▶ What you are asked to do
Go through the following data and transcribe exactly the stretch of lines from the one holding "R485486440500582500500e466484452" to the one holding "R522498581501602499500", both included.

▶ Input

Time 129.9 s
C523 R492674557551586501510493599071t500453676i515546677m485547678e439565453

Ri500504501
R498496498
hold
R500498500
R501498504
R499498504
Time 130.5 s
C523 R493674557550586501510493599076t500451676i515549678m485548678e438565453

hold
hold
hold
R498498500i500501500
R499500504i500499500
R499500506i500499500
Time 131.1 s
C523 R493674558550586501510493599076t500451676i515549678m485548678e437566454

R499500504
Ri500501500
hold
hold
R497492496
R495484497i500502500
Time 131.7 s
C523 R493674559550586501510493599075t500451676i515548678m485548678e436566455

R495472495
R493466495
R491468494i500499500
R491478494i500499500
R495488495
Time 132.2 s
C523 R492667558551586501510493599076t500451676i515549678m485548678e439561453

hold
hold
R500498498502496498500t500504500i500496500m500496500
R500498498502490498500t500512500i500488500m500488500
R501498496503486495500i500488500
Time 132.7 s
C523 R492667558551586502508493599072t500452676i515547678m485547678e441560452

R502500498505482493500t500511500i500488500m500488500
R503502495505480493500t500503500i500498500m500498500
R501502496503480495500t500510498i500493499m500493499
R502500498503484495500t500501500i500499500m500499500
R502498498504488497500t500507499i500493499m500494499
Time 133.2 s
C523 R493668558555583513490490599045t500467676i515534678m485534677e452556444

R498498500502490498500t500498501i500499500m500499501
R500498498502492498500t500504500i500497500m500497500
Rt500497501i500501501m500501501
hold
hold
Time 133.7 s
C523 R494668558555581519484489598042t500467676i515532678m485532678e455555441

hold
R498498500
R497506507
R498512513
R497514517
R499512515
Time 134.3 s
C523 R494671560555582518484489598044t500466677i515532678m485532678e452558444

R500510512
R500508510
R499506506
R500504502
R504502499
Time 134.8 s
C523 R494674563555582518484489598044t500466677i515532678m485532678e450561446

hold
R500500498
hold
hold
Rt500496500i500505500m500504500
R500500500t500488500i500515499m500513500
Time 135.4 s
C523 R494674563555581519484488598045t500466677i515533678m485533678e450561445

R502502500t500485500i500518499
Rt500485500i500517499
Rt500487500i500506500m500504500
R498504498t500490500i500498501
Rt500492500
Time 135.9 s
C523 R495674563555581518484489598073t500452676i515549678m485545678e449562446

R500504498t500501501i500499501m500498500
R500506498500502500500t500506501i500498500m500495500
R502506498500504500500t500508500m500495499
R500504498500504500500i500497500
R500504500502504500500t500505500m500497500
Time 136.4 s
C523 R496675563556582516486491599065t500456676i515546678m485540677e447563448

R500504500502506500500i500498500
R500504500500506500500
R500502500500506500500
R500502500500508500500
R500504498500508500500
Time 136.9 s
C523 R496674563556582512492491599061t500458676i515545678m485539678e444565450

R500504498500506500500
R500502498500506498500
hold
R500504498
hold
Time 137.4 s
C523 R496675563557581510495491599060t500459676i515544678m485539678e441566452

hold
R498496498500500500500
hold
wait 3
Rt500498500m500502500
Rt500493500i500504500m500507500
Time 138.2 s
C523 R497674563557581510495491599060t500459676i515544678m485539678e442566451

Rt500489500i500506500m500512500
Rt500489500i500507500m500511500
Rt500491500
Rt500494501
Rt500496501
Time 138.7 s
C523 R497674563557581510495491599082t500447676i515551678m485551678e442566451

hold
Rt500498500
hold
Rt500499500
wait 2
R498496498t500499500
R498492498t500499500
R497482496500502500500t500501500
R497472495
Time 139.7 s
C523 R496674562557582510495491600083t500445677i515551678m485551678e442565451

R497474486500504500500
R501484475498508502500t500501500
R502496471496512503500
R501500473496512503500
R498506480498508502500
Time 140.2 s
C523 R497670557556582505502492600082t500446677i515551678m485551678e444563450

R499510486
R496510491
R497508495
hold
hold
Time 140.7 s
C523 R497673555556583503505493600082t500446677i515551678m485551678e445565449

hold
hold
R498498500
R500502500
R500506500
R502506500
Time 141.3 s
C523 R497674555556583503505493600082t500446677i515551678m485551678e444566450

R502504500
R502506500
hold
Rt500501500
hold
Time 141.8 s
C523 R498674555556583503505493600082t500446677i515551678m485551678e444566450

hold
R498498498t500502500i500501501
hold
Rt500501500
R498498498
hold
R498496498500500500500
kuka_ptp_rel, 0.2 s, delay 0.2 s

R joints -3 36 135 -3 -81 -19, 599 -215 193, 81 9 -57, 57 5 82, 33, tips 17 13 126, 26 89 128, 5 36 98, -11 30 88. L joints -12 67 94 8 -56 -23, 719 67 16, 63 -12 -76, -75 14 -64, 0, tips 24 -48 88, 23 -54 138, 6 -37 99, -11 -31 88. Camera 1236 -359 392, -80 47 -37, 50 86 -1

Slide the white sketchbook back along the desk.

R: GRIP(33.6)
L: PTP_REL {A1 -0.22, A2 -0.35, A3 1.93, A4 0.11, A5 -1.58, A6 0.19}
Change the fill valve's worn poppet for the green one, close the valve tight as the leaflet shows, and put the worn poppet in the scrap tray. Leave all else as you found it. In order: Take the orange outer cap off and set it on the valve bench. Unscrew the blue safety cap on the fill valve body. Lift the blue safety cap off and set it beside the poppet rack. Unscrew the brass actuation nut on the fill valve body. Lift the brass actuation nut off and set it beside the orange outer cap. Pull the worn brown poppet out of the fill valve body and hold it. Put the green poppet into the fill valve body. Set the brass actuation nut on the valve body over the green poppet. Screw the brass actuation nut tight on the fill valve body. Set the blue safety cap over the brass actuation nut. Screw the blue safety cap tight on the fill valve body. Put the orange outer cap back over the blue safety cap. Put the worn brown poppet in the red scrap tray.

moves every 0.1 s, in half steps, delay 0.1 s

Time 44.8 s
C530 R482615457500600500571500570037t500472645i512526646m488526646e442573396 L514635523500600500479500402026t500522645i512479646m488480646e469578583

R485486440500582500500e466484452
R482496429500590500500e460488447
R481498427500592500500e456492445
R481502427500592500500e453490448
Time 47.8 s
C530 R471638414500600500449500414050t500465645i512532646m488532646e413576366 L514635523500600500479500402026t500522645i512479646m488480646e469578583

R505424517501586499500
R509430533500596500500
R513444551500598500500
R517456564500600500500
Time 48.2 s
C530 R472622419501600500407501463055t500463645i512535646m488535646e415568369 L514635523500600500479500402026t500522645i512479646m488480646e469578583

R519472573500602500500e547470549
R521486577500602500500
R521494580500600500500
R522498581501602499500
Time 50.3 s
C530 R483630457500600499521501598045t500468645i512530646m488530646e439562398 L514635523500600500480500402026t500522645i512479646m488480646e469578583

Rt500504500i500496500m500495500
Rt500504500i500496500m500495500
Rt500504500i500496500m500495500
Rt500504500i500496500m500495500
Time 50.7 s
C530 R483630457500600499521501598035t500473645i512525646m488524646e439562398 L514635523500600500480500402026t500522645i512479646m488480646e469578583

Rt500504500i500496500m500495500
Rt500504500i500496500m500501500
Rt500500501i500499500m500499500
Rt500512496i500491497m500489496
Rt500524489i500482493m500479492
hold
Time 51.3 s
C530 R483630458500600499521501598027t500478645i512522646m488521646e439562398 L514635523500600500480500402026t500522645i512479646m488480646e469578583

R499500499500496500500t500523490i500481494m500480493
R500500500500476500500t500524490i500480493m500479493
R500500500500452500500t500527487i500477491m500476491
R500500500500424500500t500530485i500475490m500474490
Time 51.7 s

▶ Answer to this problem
R485486440500582500500e466484452
R482496429500590500500e460488447
R481498427500592500500e456492445
R481502427500592500500e453490448
Time 47.8 s
C530 R471638414500600500449500414050t500465645i512532646m488532646e413576366 L514635523500600500479500402026t500522645i512479646m488480646e469578583

R505424517501586499500
R509430533500596500500
R513444551500598500500
R517456564500600500500
Time 48.2 s
C530 R472622419501600500407501463055t500463645i512535646m488535646e415568369 L514635523500600500479500402026t500522645i512479646m488480646e469578583

R519472573500602500500e547470549
R521486577500602500500
R521494580500600500500
R522498581501602499500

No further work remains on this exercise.